The reason why this matters is that farmers all over the country are facing a water shortage. Collectively they can supply food to about ten million people. They can't supply the water, though, because this depends on river flows. They can supply food - but not water - to about twenty million people (the present population). This is working because we are willing to shortchange our descendants. If the population ever rises to 30 million, we would be looking at slow starvation. The politicians who have advocated such a level have not given much thought to the cost of importing water.

Addendum. I'm writing this on my return trip. I'm in the same motel as the one I used for the southward trip. The dining room in this place has the best view - a rather stark mountain view - in the entire town, and in fact the best in all of the motels I've ever stayed in. I really must speak about this to the owner. He's probably not doing as well as the motels in the centre of the town, motels that I've tried in the past and found to be second-rate. He doesn't have a web site.
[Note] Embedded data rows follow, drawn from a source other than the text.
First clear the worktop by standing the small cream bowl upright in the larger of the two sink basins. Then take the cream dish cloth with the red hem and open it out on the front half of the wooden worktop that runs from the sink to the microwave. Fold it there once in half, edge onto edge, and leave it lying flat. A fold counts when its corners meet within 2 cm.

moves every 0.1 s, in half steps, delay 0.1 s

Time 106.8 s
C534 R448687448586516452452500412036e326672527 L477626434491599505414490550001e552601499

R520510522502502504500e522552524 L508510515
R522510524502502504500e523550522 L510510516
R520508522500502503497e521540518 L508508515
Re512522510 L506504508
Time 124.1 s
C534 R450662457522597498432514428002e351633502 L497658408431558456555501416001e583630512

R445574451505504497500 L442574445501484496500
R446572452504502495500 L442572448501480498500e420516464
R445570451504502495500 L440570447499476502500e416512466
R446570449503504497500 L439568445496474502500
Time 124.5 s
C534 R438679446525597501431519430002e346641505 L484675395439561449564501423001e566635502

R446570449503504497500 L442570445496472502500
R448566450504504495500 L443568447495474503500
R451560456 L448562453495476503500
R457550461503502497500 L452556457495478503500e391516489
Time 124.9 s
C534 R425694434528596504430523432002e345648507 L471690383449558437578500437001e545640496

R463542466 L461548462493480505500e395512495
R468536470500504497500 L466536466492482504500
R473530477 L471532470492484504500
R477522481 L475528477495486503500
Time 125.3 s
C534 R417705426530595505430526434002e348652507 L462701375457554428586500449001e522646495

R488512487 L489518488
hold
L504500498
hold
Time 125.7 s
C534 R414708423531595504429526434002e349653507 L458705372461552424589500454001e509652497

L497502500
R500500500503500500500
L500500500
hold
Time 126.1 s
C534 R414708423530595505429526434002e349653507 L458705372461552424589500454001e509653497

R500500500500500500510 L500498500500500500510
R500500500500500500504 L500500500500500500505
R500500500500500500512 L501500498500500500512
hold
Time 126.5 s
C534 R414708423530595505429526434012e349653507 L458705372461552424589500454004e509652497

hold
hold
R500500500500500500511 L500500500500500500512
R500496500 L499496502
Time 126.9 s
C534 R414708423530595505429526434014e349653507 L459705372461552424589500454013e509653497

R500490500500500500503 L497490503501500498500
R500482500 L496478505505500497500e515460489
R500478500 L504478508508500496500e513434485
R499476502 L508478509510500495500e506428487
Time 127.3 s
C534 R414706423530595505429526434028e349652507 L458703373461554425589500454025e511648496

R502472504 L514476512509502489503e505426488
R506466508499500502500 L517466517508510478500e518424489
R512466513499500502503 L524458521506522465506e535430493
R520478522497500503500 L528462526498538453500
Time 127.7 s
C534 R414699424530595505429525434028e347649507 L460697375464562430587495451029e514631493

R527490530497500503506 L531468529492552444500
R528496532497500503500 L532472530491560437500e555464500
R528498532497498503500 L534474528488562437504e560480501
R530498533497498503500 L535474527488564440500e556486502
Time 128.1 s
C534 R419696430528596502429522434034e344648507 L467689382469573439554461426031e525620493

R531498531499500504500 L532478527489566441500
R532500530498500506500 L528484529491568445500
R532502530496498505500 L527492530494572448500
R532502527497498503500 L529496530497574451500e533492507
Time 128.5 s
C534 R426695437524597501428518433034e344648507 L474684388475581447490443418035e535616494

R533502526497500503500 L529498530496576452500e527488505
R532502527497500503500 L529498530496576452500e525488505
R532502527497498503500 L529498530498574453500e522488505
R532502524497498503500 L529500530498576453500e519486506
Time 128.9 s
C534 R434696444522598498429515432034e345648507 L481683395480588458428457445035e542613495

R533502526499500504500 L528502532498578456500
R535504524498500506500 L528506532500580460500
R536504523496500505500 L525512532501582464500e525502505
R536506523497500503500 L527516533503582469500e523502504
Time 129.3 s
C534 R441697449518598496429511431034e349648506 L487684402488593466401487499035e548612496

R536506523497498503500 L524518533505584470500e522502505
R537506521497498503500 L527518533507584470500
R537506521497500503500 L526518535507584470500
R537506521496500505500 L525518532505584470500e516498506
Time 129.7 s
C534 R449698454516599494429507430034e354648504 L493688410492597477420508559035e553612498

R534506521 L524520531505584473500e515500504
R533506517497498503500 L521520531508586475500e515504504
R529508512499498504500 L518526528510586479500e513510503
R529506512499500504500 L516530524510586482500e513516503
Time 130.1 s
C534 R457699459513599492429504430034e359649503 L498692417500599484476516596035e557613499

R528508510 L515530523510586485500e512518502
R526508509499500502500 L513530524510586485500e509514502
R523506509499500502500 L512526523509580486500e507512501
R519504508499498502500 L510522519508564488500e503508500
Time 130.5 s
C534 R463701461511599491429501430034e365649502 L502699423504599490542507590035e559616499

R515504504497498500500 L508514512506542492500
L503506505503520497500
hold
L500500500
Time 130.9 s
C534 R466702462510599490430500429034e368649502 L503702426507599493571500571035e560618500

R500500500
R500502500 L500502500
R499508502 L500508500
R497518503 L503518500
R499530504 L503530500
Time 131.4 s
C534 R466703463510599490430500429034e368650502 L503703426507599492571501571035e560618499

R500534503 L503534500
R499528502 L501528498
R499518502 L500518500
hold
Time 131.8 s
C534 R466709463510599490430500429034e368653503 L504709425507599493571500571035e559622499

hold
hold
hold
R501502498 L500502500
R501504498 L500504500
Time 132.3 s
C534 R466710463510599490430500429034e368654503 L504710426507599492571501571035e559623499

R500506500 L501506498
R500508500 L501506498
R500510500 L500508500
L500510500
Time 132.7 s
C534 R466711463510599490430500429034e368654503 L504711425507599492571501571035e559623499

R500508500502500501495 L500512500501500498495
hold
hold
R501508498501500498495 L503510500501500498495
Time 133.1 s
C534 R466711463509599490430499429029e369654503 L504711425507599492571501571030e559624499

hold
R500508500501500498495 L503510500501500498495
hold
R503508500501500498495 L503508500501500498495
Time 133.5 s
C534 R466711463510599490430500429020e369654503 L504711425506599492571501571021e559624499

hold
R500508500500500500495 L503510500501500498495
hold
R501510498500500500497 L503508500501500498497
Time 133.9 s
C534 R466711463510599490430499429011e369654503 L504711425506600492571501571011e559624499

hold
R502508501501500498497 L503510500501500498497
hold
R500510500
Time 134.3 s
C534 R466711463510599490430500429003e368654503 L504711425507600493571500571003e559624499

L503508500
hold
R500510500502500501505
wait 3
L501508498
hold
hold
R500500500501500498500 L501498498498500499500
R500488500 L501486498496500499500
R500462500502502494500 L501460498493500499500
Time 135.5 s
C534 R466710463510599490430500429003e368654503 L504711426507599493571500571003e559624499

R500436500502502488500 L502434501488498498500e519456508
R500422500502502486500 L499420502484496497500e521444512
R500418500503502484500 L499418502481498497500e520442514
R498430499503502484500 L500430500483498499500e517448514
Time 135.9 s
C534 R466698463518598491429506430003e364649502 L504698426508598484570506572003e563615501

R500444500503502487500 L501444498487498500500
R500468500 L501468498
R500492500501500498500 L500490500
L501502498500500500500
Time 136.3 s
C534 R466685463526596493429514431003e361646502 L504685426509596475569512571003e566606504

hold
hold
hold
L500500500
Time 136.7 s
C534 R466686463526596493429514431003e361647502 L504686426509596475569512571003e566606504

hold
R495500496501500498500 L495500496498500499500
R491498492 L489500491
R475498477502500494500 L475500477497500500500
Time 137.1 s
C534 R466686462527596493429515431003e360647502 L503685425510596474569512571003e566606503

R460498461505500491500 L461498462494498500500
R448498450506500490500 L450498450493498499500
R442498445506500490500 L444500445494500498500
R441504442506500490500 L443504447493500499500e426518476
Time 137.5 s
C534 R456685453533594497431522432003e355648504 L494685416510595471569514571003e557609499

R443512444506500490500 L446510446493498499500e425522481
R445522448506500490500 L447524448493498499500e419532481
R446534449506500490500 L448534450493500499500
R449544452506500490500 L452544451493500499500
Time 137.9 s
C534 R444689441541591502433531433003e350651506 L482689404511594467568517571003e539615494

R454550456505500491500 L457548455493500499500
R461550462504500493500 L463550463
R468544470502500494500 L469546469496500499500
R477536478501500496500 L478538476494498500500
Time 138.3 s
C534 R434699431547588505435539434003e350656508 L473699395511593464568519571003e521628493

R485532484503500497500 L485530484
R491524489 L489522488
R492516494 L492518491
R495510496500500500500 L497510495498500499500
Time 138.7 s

I could do one cheaply, but frankly - and I'll tell him this - he shouldn't hire me to do it. I'm a computer engineer, which means that I understand all the technical stuff, and certainly I've created web sites in the past, but I don't have much competence in the artistic side. If this were a big city I could recommend plenty of people who would know how to "grow his business". (Horrible metaphor. Does this mean they would put seeds in and then cover him with shit?) In a rural town, who could do it? There are possibly people in Albury - that's a couple of hours' drive away - who could do it, but it's doubtful that they would even bother coming here to get the local information. The more I think of it, the more I see that the city/country divide is a barrier that is almost possible to surmount. I'm conscious of it because I grew up in a country town and then moved to cities. Most people in this country don't have that dual experience.

This evening I had trout for dinner. I hadn't tasted trout for years. For inland dwellers it's an everyday fish. For people who live on the coast, it's an exotic unknown. Ditto for the wine. I live in a major wine-growing region, and the people there have never heard of Gundagai wine.